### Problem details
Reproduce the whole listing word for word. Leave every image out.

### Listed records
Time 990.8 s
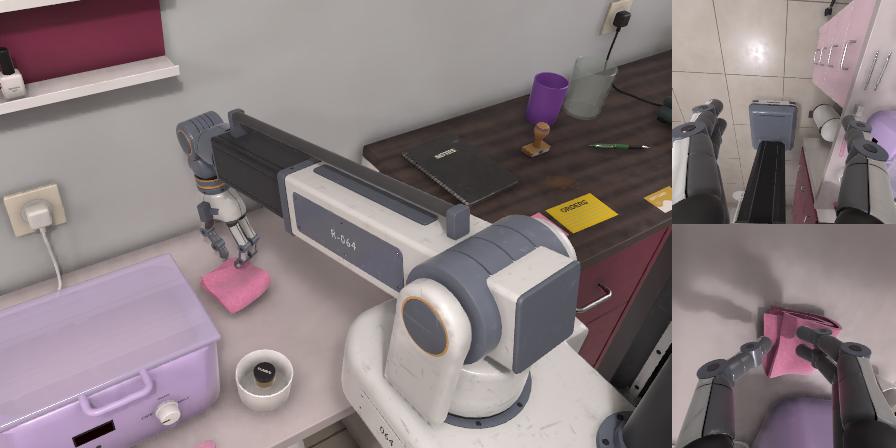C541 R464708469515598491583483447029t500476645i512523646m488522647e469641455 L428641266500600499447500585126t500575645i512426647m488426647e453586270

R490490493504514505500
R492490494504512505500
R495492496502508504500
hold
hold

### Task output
Time 990.8 s
C541 R464708469515598491583483447029t500476645i512523646m488522647e469641455 L428641266500600499447500585126t500575645i512426647m488426647e453586270

R490490493504514505500
R492490494504512505500
R495492496502508504500
hold
hold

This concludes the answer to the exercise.